Sheelagh Nefdt

Personal information
- Full name: Sheelagh Mary Nefdt
- Role: All-rounder

International information
- National side: South Africa (1960–1961);
- Test debut (cap 9): 2 December 1960 v England
- Last Test: 13 January 1961 v England

Domestic team information
- 1951/52–1955/56: Western Province

Career statistics
| Competition | WTest |
| Matches | 4 |
| Runs scored | 211 |
| Batting average | 30.14 |
| 100s/50s | 0/2 |
| Top score | 68 |
| Balls bowled | 174 |
| Wickets | 2 |
| Bowling average | 54.00 |
| 5 wickets in innings | 0 |
| 10 wickets in match | 0 |
| Best bowling | 1/16 |
| Catches/stumpings | 0/– |
- Source: CricketArchive, 2 March 2021

= Sheelagh Nefdt =

South African cricketer

Sheelagh Mary Nefdt is a South African former cricketer who played as an all-rounder. She appeared in four Test matches for South Africa in 1960 and 1961, all against England, and captained the side throughout the series.

She played domestic cricket for Western Province, and in 1953–54, she made the first recorded hattrick in South African women's cricket at Cape Town, taking a double hattrick. Western Province went on to win the Simon Trophy that season, as they had in the two previous to it.

==Test career==
She was named captain of the South African squad to play the touring English women in 1960–61. Sheelagh Nefdt batted at number five in the first Test, scoring 24 runs in the first-innings before being stumped. For the second-innings, she dropped herself one place down the batting order, to allow Eileen Hurly, scorer of 96* in the first-innings to come ahead of her. Hurly, however, was run out for just 38, while Nefdt made 62 before declaring the innings with South African leading by 284 runs. Nefdt bowled 16 overs between the two innings, claiming the wicket of Anne Sanders in the first, and Rachael Heyhoe in the second.
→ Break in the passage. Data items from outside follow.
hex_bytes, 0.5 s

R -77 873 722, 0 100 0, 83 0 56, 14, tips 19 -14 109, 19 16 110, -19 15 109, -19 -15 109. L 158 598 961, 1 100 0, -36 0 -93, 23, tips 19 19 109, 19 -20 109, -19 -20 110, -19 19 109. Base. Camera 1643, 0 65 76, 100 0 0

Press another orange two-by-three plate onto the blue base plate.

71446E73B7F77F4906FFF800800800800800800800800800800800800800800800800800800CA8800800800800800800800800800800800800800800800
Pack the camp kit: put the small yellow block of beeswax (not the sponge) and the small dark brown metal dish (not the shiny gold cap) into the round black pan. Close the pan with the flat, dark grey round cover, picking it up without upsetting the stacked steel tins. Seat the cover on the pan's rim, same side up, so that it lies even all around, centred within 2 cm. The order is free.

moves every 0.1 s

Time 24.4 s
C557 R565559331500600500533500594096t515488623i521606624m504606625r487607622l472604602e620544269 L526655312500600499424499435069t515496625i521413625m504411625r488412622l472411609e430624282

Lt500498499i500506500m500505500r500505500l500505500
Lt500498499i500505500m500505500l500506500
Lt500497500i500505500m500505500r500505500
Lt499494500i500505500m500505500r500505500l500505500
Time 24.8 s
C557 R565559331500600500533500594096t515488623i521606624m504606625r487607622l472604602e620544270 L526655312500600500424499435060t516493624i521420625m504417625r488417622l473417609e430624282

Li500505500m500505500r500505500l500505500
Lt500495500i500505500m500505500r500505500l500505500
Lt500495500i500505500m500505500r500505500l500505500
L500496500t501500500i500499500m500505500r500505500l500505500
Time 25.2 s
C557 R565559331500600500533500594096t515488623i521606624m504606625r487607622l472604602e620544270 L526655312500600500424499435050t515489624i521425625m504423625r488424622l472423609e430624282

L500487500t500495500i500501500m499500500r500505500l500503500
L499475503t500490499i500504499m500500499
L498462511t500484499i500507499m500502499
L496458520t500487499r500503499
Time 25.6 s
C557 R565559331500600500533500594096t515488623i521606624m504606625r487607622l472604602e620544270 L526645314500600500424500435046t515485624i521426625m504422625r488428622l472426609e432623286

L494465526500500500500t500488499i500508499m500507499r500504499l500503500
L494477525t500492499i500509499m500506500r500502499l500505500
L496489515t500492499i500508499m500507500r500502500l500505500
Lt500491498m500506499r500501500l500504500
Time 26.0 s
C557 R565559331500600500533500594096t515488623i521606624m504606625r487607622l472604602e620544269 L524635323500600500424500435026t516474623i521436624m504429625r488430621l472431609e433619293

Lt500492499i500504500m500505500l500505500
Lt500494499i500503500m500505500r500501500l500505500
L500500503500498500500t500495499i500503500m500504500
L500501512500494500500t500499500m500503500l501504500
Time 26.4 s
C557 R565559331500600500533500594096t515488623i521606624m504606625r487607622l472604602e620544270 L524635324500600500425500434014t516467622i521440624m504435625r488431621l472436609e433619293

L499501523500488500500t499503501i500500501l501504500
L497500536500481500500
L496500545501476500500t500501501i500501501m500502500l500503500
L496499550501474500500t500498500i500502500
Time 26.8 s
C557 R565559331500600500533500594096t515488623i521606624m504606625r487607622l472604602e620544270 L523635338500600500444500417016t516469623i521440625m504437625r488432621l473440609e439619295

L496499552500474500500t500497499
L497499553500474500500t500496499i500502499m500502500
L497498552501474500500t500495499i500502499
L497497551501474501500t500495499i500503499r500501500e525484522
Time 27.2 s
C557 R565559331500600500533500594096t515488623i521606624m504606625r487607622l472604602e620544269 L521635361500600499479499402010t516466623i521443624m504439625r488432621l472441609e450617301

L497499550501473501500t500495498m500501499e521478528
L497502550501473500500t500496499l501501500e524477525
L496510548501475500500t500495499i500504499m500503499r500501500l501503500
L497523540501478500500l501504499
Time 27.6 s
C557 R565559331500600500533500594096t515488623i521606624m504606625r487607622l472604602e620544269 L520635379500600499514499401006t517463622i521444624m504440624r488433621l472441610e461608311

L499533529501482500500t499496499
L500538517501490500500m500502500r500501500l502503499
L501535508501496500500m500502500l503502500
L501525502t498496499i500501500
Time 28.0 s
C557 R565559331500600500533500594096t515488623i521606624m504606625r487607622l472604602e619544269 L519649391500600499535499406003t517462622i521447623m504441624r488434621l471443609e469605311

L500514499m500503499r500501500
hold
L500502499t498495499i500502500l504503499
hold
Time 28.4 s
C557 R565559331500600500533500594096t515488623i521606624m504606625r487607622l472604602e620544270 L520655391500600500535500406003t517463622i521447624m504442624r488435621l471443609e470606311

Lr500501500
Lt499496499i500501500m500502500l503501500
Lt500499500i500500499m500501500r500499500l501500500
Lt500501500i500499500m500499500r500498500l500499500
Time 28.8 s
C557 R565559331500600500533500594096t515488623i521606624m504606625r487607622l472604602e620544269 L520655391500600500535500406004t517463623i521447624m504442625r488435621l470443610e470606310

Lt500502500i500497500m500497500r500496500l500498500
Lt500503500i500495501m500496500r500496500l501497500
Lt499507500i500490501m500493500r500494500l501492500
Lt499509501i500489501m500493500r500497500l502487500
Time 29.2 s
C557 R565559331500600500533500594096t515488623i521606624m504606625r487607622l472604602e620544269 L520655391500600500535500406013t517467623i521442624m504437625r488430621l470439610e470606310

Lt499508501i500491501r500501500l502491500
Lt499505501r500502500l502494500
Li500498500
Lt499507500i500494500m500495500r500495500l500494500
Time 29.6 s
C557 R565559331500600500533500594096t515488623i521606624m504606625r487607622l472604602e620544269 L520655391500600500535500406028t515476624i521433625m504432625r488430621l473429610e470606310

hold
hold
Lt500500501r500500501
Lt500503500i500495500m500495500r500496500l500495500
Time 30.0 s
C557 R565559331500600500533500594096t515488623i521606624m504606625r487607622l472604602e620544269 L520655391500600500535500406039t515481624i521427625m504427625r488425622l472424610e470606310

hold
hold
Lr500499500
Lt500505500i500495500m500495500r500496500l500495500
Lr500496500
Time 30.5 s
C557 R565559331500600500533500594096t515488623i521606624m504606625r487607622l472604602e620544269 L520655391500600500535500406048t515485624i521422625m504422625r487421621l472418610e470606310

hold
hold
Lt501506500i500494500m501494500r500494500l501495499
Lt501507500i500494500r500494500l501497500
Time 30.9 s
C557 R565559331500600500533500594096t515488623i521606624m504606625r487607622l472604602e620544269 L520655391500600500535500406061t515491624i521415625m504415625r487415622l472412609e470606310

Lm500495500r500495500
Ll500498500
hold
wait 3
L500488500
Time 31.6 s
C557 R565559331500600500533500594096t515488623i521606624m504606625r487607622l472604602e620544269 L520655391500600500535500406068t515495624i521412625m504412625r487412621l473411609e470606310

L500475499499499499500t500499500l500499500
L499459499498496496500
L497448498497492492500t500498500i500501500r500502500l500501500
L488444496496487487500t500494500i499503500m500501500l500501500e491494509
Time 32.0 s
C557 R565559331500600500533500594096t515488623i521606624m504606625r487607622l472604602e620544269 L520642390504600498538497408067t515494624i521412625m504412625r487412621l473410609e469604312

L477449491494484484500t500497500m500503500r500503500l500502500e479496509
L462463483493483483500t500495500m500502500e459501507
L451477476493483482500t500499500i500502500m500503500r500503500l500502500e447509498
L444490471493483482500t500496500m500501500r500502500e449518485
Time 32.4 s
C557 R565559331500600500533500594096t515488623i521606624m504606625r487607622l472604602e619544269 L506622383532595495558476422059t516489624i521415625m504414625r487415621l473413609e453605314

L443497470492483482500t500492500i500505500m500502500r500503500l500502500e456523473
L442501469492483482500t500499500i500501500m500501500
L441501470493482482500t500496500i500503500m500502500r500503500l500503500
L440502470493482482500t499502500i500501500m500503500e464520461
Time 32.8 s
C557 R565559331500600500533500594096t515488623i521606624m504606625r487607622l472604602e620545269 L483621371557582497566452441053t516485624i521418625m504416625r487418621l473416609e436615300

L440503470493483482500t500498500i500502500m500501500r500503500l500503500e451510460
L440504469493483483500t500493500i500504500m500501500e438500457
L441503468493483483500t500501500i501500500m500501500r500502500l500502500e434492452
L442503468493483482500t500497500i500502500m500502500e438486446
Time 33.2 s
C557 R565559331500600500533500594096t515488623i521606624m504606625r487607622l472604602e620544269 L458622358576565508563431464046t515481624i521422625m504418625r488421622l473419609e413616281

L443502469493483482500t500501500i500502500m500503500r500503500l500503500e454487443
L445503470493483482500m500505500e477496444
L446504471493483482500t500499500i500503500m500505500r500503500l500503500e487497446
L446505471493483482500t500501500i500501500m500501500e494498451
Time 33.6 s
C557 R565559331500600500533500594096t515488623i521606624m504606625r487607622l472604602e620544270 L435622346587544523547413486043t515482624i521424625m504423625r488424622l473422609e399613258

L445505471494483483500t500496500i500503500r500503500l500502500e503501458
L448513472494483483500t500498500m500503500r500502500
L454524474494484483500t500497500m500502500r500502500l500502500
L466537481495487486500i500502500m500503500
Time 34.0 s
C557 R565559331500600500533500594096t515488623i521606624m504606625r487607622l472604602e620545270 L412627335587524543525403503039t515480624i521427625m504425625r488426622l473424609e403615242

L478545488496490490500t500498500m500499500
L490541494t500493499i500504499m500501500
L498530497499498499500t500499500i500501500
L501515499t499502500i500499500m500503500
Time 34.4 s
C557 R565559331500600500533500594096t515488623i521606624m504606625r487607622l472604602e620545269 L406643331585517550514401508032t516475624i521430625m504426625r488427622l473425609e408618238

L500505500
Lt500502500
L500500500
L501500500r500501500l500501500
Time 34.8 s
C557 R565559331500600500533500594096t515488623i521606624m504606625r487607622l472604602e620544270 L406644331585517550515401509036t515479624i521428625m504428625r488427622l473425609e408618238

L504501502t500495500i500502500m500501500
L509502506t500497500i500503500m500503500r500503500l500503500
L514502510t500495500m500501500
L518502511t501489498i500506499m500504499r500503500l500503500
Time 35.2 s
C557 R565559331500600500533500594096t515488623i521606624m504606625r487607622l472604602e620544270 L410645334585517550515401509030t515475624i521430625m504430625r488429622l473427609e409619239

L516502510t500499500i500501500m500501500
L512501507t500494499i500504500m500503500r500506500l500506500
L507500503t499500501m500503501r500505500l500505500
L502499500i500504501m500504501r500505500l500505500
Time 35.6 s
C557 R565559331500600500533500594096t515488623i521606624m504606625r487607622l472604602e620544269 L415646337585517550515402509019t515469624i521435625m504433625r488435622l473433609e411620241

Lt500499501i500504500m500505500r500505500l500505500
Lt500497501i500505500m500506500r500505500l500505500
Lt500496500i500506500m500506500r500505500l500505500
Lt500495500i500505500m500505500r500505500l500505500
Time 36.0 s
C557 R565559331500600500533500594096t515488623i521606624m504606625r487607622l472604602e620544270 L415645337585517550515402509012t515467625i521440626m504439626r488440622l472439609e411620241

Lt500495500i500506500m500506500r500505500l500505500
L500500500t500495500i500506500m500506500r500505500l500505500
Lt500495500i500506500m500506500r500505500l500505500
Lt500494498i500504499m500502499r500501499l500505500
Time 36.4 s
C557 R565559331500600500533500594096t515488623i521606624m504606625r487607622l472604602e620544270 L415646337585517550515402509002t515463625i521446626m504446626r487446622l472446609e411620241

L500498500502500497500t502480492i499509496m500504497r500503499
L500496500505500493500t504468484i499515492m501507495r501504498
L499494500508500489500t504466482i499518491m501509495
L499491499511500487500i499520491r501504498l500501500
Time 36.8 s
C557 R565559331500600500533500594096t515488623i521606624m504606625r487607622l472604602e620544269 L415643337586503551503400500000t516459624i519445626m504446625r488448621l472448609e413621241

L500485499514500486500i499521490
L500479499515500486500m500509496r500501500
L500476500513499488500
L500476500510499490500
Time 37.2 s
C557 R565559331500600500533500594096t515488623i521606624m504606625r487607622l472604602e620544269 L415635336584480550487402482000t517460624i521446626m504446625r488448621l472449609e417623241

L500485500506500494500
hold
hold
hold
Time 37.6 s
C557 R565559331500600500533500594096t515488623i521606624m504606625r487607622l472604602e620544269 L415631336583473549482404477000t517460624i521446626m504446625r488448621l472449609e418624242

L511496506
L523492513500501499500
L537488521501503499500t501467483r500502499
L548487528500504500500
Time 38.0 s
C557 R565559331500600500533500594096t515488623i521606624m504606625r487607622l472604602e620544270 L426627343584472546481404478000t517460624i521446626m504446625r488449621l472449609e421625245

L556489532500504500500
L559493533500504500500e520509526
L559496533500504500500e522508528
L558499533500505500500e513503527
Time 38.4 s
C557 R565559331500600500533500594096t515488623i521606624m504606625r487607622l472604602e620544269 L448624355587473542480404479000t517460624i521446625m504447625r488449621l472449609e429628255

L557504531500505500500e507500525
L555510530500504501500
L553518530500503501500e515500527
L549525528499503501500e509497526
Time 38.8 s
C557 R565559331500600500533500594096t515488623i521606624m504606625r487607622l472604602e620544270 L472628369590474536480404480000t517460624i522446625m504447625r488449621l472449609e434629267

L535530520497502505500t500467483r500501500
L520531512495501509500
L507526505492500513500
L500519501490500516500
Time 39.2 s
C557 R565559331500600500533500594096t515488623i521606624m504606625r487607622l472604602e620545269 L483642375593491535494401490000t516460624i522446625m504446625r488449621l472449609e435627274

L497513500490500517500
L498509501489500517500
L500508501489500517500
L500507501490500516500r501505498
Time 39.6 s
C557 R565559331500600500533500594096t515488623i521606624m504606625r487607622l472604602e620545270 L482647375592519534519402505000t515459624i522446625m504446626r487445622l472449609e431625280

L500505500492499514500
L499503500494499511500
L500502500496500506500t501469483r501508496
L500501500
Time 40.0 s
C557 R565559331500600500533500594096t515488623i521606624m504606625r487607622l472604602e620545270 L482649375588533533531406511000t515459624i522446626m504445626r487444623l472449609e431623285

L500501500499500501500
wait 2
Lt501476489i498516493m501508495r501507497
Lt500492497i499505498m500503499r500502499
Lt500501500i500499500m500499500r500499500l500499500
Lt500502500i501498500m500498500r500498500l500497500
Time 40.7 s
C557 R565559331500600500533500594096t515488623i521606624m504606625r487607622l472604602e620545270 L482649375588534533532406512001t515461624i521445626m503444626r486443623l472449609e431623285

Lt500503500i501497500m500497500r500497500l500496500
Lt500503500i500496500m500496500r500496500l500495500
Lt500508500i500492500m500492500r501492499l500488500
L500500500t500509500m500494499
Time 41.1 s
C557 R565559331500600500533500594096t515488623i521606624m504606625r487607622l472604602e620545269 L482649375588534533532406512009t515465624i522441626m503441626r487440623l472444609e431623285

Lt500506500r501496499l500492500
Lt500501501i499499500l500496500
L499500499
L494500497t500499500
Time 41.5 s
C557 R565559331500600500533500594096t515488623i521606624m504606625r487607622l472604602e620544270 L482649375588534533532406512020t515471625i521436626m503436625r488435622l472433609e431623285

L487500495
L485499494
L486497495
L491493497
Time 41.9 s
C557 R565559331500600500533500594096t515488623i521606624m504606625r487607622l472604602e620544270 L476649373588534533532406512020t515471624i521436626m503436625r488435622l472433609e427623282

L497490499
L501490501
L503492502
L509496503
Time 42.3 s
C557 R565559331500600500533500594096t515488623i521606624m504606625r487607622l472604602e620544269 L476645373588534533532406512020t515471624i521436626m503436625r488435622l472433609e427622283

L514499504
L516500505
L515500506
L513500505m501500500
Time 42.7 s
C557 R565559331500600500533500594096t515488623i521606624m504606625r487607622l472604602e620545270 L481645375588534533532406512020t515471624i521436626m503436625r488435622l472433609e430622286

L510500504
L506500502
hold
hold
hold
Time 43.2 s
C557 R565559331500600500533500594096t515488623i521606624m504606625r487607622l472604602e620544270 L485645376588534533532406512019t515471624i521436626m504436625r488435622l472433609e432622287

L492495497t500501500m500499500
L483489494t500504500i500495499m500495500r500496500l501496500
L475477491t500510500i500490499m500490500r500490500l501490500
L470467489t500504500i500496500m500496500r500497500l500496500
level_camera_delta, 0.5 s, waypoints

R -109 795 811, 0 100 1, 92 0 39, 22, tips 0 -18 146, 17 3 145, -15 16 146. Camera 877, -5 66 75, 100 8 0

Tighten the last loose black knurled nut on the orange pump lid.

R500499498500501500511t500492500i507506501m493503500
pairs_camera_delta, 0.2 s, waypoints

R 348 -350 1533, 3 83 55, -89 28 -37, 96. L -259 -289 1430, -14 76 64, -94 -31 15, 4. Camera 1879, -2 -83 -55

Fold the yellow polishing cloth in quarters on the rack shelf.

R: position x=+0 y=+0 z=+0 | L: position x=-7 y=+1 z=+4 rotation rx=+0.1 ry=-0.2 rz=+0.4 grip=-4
In the second Test, after England won the toss and scored 351, Nefdt and her South African team scored slowly, a first-innings of 134 taking 95 overs, with Nefdt contributing 8 to the score. Similar slow scoring in the second innings helped South Africa force the draw, still trailing by 77 runs with eight wickets down in their second innings following on when the match finished.

The third Test again saw South Africa dismissed cheaply twice. A 55-run fourth-wicket partnership in the first-innings between Nefdt and Hurly, and an 83-run fifth-wicket partnership between Nefdt and Barbara Cairncross in the second were the only highlights in a match that South Africa lost by eight wickets. Nefdt scored her second half-century in Test cricket during the second-innings, top-scoring among the South Africans with 68.

Sheelagh Nefdt fell for a duck in the first-innings of the final Test in Cape Town, a pitch that saw high-scoring innings from Ruth Westbrook and Helen Sharpe for England, while Yvonne van Mentz scored South Africa's first century in Test cricket. By promoting herself to open in the second-innings, Nefdt added 11 to the score before being caught and bowled by Anne Sanders for the second time in the match.